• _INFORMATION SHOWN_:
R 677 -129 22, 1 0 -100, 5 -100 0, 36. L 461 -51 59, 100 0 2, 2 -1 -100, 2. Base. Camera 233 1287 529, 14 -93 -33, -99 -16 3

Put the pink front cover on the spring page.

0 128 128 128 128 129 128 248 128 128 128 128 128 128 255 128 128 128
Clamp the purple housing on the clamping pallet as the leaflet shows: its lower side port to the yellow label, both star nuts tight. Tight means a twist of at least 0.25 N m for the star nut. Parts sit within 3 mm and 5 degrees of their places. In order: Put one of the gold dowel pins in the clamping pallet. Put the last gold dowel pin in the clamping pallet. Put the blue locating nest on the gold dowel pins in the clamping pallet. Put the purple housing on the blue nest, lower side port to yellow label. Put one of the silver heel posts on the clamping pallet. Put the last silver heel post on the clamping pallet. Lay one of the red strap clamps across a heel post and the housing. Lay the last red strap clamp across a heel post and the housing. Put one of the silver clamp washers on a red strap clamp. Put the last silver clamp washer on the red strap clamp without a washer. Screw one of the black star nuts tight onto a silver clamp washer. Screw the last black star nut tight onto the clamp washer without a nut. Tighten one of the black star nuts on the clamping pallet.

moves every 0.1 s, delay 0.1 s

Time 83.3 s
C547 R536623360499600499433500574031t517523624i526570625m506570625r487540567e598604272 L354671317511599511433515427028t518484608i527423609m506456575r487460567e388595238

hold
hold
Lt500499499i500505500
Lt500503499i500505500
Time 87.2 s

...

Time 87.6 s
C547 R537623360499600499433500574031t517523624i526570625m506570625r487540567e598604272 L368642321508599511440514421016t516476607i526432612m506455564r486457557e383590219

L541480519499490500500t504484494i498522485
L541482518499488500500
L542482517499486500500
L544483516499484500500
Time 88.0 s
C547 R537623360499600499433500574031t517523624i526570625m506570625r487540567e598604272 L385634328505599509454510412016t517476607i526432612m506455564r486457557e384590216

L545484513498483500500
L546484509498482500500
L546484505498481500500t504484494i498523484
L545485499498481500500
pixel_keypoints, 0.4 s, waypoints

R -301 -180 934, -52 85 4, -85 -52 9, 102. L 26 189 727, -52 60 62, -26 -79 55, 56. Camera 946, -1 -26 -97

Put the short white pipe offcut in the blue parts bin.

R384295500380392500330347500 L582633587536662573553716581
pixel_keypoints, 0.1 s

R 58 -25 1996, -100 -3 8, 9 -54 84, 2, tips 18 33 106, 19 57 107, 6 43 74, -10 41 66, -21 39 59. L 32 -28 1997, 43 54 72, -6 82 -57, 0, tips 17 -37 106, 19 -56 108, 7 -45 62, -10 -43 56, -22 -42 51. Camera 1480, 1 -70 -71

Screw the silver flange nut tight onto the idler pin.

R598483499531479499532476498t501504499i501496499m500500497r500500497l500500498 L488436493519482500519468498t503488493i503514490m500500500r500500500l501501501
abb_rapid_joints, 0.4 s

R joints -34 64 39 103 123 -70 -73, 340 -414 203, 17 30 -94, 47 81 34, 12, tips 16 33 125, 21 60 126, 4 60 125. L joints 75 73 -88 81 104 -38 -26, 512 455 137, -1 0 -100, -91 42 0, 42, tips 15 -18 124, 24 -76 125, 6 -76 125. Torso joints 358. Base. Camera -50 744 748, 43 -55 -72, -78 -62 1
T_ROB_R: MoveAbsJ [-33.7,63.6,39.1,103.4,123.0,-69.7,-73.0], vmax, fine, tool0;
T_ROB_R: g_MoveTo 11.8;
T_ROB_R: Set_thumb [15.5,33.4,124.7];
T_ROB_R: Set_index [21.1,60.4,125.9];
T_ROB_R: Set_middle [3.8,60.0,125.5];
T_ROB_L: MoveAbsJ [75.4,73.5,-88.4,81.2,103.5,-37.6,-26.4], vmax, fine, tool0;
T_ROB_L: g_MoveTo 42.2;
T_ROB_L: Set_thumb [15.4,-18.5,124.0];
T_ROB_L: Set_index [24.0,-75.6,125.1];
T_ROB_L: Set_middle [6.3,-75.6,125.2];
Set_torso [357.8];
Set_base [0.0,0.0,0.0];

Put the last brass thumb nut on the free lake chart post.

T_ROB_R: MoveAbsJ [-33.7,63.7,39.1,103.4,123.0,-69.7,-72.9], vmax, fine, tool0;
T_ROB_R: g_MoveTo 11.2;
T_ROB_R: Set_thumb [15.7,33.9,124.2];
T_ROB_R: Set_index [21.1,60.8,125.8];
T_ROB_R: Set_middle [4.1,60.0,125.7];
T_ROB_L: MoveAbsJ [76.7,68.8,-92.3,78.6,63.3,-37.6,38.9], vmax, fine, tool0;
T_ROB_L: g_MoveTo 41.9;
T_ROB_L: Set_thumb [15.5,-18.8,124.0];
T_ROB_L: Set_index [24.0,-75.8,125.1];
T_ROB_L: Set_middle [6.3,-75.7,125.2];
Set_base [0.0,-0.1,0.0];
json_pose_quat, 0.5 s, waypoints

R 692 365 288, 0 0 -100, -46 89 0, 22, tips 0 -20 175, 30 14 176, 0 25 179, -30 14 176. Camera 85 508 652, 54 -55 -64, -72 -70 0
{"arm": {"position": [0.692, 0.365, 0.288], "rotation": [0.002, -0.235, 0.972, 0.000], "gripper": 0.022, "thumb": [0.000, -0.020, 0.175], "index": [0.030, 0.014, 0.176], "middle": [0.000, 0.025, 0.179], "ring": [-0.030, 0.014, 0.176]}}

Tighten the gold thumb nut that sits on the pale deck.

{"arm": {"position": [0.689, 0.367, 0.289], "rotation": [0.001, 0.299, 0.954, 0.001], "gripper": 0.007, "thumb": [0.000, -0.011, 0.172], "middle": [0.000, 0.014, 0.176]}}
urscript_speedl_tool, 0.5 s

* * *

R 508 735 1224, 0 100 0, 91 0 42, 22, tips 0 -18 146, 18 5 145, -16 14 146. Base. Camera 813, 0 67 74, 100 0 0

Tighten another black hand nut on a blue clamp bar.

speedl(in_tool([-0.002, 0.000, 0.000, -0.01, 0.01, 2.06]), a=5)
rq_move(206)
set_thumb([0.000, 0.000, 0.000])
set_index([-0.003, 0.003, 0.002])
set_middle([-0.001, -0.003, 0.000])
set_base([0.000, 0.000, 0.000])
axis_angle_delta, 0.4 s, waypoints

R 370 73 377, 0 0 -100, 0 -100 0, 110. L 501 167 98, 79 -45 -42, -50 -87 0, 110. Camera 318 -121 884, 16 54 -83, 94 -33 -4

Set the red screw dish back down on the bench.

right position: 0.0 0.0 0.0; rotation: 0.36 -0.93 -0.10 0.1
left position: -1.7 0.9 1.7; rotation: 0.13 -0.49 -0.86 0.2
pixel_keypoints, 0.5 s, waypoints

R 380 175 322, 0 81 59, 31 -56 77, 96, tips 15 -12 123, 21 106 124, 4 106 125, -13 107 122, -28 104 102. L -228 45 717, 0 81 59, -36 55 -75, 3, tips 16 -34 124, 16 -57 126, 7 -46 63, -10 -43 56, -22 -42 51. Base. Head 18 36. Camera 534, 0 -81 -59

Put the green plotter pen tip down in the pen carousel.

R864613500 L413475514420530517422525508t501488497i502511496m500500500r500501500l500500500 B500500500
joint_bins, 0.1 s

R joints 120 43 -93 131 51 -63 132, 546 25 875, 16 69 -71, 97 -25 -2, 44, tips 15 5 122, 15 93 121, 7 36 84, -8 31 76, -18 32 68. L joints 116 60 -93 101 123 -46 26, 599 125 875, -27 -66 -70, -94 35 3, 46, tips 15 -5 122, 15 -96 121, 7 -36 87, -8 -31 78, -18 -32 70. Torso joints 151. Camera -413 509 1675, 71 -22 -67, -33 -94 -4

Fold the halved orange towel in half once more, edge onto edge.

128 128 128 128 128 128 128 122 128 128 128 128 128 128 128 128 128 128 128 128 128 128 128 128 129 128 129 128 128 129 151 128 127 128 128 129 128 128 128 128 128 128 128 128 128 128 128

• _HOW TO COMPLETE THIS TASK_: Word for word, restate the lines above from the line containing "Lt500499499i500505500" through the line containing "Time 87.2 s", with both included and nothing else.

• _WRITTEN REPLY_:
Lt500499499i500505500
Lt500503499i500505500
Time 87.2 s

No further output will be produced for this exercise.